My Basic (Python) Data Science Setup

Andrew Bolster

Senior R&D Manager (Data Science) at Synopsys Software Integrity Group and Treasurer @ Bsides Belfast and NI OpenGovernment Network

After last weeks return to posting, I thought it was time to do something vaguely useful (and actually talk about it) so I’m tidying up a few meetup sessions I’ve presented at into a series of Basic Data Science (with Python) posts. This is the first one and covers my Python environment, the Jupyter notebook environments I use for analysis, and some on the Plot.ly graphs and RISE / Reveal.js methods I use to turn those notebooks into presentations.

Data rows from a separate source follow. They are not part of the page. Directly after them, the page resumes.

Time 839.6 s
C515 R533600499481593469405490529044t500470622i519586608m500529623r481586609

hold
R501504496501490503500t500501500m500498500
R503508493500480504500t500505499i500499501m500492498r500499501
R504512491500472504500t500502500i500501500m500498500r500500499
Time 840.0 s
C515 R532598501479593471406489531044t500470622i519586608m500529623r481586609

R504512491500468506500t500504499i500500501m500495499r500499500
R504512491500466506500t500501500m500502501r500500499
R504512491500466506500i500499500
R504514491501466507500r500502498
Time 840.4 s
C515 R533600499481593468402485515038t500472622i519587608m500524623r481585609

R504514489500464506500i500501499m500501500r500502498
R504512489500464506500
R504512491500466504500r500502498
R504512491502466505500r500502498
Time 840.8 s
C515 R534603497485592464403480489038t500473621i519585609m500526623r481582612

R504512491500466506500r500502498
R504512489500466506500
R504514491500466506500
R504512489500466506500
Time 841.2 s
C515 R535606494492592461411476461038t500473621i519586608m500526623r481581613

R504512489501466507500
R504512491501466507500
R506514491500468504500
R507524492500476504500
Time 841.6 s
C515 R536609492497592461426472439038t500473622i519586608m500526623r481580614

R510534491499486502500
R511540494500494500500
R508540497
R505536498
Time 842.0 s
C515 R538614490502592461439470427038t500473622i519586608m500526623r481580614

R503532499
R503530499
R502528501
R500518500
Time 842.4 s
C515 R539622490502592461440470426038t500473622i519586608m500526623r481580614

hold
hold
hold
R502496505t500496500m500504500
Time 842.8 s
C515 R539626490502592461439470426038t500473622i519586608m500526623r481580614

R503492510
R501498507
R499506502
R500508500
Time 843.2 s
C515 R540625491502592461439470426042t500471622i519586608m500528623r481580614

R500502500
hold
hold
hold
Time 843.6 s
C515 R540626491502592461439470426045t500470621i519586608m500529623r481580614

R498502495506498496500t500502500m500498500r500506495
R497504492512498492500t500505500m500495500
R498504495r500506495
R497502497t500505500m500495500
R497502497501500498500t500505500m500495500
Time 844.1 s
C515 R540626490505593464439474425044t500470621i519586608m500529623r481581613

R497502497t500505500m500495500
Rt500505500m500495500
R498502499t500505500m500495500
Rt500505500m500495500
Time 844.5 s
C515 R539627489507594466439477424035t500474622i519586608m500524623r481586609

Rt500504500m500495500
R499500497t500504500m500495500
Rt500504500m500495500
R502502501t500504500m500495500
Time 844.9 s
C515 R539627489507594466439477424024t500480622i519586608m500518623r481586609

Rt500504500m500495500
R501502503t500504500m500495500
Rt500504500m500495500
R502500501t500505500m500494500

This section will be “Light” on the data science, maths, politics and everything else outside of the setup of this wee environment.

Assumptions

  • Basic Linux/OSX familiarity (This setup was tested on Ubuntu Server 17.04, YMMV)
  • Basic Programming familiarity in a hybrid language like Python, R, Bash, Go, Rust, Julia, Node.JS, Matlab, etc.
  • That when I use the phrases “High Performance”,”Large”,”Big”,”Parallel”, etc, this is in the context of a single, small, machine processing small amounts of interesting derived data. Yes, we can go big, but for now lets start up small…

TL;DR

  • Download Anaconda Python 3.X
    • wget https://repo.continuum.io/archive/Anaconda3-4.4.0-Linux-x86_64.sh -O anaconda.sh
    • chmod +x anaconda.sh
    • ./anaconda.sh
  • [OPTIONAL] Set up a conda environment to play in;
    • conda create -n datasci
    • source activate datasci
  • conda config --add channels conda-forge
  • conda install numpy scipy pandas nb_conda
  • conda install jupyter_nbextensions_configurator nbpresent nbbrowserpdf plotly seaborn
  • pip install cufflinks
  • conda install -c damianavila82 rise
  • jupyter notebook --ip=0.0.0.0

Python

If you’re using something else to do Data Science, good for you, but in terms of flexibility, developer/analyst velocity and portability, Python is hard to beat. R still has Python beat in some of the depths of it’s Statistics expertise, but IMO Python gets you 99% of the way there.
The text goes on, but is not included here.